T5 was statistically similar with that of T4 followed by T3, T2 and T1. Results exposed that the content of Zn from every treatment in grain was substantially greater correspondingly than those of straw. However, it was revealed that Zinc content in wheat grain and straw increased by the addition of Zn disclosed both in the treatments T4 and T5 which is in accordance with those results of Brennan [
The plant height, tillers per hill, 1000-grain weight, yield of grain and straw weight of wheat were significantly influenced by the application with the treatment combinations in the experiment. These parameters were responded significantly by applying the secondary nutrients S and Mg, and micronutrients Zn and B to the wheat crop. The grain yield of wheat varied from 2650 to 2992 kg/ha and straw from 3583 - 4342 kg/ha. The highest plant height, tillers per hill, amount of 1000-grain weight (43.08 g), yield of grain (2992 kg/ha) and straw weight (4342 kg/ha) of wheat were procured by adapting the treatment T2 (NPK + S).
The nutrient content N, K, S, Zn and B in grain and straw of wheat were significantly influenced by the application of different treatments. In the case of P and Mg content the treatments were not affected significantly. In wheat grain, the content of N, P, K, S, Mg, Zn and B ranged from 1.190% to 1.310% N, 0.386% to 0.405% P, 0.790% to 0.920% K, 0.089% to 0.108% S, 0.182% to 0.191% Mg, 26.17 to 34.08 ppm Zn and 10.03 to 15.05 ppm B. Similarly in straw, nutrients content ranged from 0.230% to 0.260% N, 0.043% to 0.070% P, 0.950% to 1.090% K, 0.141% to 0.191% S, 0.098% to 0.111% Mg, 10.93 to 23.59 ppm Zn and 28.84 to 37.41 ppm B.

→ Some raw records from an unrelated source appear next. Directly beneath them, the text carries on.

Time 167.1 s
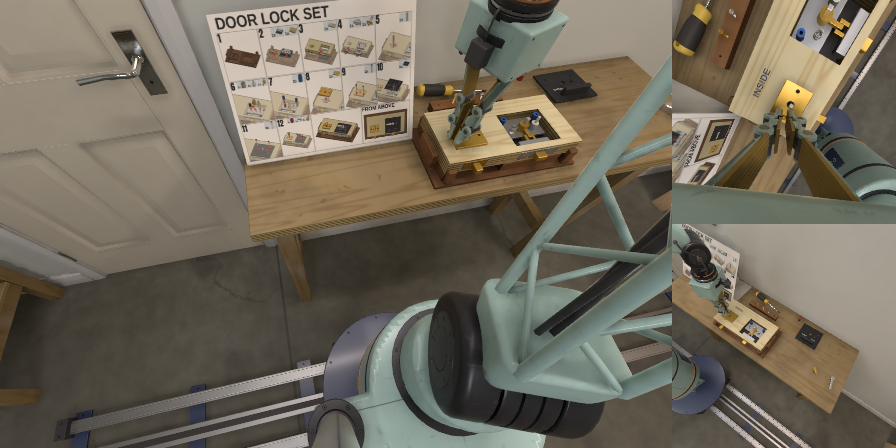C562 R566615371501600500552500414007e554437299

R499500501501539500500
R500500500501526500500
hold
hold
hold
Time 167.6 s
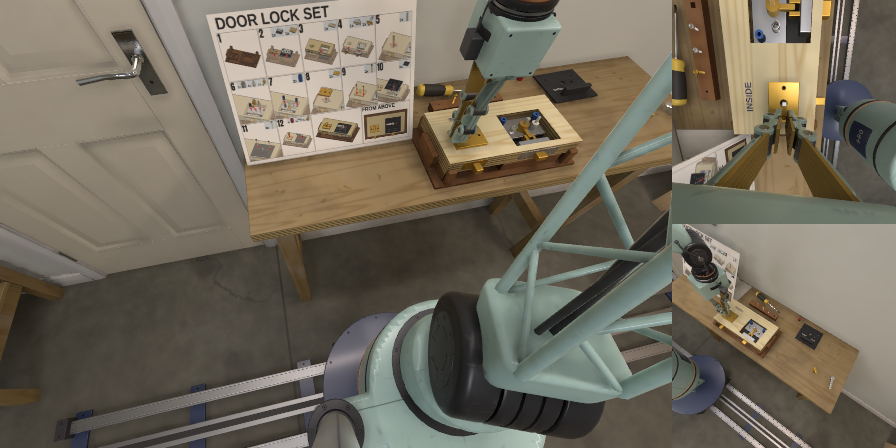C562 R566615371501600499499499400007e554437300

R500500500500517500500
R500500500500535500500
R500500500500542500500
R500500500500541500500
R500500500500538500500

The main finding of this experiment was the application of different treatments composed of secondary nutrients S and Mg, and micronutrients Zn and B influenced different parameters of wheat (BARI Gom 26) production and uptake of different nutrient contents. Among all the treatments, T2 composed of recommended dose of NPK with S significantly increased plant height, tillers/hill, 1000-grain weight, yield of grain and straw, uptake of N, P, K and S in grain and straw of wheat. Therefore, T2 treatment for broader area in economics context and T5 for micronutrient context could be efficient practice for achieving sustainable yield with maximum nutrient uptake in the “North Eastern Barind Tract” soils of Bangladesh.
The authors declare no conflicts of interest regarding the publication of this paper.